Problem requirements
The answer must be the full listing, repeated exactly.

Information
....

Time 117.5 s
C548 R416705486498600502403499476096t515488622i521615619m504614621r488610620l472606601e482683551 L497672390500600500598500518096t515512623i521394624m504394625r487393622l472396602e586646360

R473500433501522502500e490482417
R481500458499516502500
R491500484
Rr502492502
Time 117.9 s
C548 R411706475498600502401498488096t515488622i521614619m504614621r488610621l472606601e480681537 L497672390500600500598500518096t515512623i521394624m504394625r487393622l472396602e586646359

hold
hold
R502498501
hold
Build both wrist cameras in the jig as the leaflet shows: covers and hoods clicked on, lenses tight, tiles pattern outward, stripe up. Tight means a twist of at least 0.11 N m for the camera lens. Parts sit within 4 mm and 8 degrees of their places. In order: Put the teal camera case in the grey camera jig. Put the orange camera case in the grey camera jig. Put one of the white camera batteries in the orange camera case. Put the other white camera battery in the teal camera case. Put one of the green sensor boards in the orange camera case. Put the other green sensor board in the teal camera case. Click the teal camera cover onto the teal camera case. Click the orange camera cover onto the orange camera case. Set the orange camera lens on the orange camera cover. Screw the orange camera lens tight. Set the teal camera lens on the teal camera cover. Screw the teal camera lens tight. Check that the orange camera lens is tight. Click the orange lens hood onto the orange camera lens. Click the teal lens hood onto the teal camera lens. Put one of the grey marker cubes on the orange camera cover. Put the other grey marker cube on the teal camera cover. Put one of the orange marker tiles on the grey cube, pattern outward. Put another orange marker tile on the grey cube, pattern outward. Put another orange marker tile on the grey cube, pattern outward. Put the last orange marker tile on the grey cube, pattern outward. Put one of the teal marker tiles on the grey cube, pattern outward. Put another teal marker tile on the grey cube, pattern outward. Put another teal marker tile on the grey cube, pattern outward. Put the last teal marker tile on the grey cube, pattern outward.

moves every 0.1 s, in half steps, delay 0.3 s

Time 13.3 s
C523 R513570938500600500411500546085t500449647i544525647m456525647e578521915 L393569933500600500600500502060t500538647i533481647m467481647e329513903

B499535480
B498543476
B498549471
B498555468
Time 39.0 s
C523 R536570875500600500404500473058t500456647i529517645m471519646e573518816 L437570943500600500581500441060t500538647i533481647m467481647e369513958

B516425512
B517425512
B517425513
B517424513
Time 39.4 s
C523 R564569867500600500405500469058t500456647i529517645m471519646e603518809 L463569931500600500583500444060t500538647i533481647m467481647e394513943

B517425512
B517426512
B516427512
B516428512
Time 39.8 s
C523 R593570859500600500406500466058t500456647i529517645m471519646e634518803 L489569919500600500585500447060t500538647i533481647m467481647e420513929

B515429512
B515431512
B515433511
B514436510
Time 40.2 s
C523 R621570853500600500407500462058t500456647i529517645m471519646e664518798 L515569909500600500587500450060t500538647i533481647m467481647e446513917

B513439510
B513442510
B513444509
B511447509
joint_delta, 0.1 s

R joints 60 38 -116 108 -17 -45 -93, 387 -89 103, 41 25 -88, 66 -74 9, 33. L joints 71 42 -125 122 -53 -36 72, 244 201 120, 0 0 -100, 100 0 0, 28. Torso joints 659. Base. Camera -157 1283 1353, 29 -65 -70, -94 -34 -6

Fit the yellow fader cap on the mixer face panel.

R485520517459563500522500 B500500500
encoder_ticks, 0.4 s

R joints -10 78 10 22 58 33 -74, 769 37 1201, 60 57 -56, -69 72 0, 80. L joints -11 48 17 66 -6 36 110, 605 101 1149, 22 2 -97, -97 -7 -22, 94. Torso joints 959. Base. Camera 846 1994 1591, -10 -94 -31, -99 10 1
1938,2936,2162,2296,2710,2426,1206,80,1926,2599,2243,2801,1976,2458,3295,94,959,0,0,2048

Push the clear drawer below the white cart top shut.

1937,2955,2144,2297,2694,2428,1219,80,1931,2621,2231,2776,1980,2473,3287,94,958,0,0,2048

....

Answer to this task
Time 117.5 s
C548 R416705486498600502403499476096t515488622i521615619m504614621r488610620l472606601e482683551 L497672390500600500598500518096t515512623i521394624m504394625r487393622l472396602e586646360

R473500433501522502500e490482417
R481500458499516502500
R491500484
Rr502492502
Time 117.9 s
C548 R411706475498600502401498488096t515488622i521614619m504614621r488610621l472606601e480681537 L497672390500600500598500518096t515512623i521394624m504394625r487393622l472396602e586646359

hold
hold
R502498501
hold
Build both wrist cameras in the jig as the leaflet shows: covers and hoods clicked on, lenses tight, tiles pattern outward, stripe up. Tight means a twist of at least 0.11 N m for the camera lens. Parts sit within 4 mm and 8 degrees of their places. In order: Put the teal camera case in the grey camera jig. Put the orange camera case in the grey camera jig. Put one of the white camera batteries in the orange camera case. Put the other white camera battery in the teal camera case. Put one of the green sensor boards in the orange camera case. Put the other green sensor board in the teal camera case. Click the teal camera cover onto the teal camera case. Click the orange camera cover onto the orange camera case. Set the orange camera lens on the orange camera cover. Screw the orange camera lens tight. Set the teal camera lens on the teal camera cover. Screw the teal camera lens tight. Check that the orange camera lens is tight. Click the orange lens hood onto the orange camera lens. Click the teal lens hood onto the teal camera lens. Put one of the grey marker cubes on the orange camera cover. Put the other grey marker cube on the teal camera cover. Put one of the orange marker tiles on the grey cube, pattern outward. Put another orange marker tile on the grey cube, pattern outward. Put another orange marker tile on the grey cube, pattern outward. Put the last orange marker tile on the grey cube, pattern outward. Put one of the teal marker tiles on the grey cube, pattern outward. Put another teal marker tile on the grey cube, pattern outward. Put another teal marker tile on the grey cube, pattern outward. Put the last teal marker tile on the grey cube, pattern outward.

moves every 0.1 s, in half steps, delay 0.3 s

Time 13.3 s
C523 R513570938500600500411500546085t500449647i544525647m456525647e578521915 L393569933500600500600500502060t500538647i533481647m467481647e329513903

B499535480
B498543476
B498549471
B498555468
Time 39.0 s
C523 R536570875500600500404500473058t500456647i529517645m471519646e573518816 L437570943500600500581500441060t500538647i533481647m467481647e369513958

B516425512
B517425512
B517425513
B517424513
Time 39.4 s
C523 R564569867500600500405500469058t500456647i529517645m471519646e603518809 L463569931500600500583500444060t500538647i533481647m467481647e394513943

B517425512
B517426512
B516427512
B516428512
Time 39.8 s
C523 R593570859500600500406500466058t500456647i529517645m471519646e634518803 L489569919500600500585500447060t500538647i533481647m467481647e420513929

B515429512
B515431512
B515433511
B514436510
Time 40.2 s
C523 R621570853500600500407500462058t500456647i529517645m471519646e664518798 L515569909500600500587500450060t500538647i533481647m467481647e446513917

B513439510
B513442510
B513444509
B511447509
joint_delta, 0.1 s

R joints 60 38 -116 108 -17 -45 -93, 387 -89 103, 41 25 -88, 66 -74 9, 33. L joints 71 42 -125 122 -53 -36 72, 244 201 120, 0 0 -100, 100 0 0, 28. Torso joints 659. Base. Camera -157 1283 1353, 29 -65 -70, -94 -34 -6

Fit the yellow fader cap on the mixer face panel.

R485520517459563500522500 B500500500
encoder_ticks, 0.4 s

R joints -10 78 10 22 58 33 -74, 769 37 1201, 60 57 -56, -69 72 0, 80. L joints -11 48 17 66 -6 36 110, 605 101 1149, 22 2 -97, -97 -7 -22, 94. Torso joints 959. Base. Camera 846 1994 1591, -10 -94 -31, -99 10 1
1938,2936,2162,2296,2710,2426,1206,80,1926,2599,2243,2801,1976,2458,3295,94,959,0,0,2048

Push the clear drawer below the white cart top shut.

1937,2955,2144,2297,2694,2428,1219,80,1931,2621,2231,2776,1980,2473,3287,94,958,0,0,2048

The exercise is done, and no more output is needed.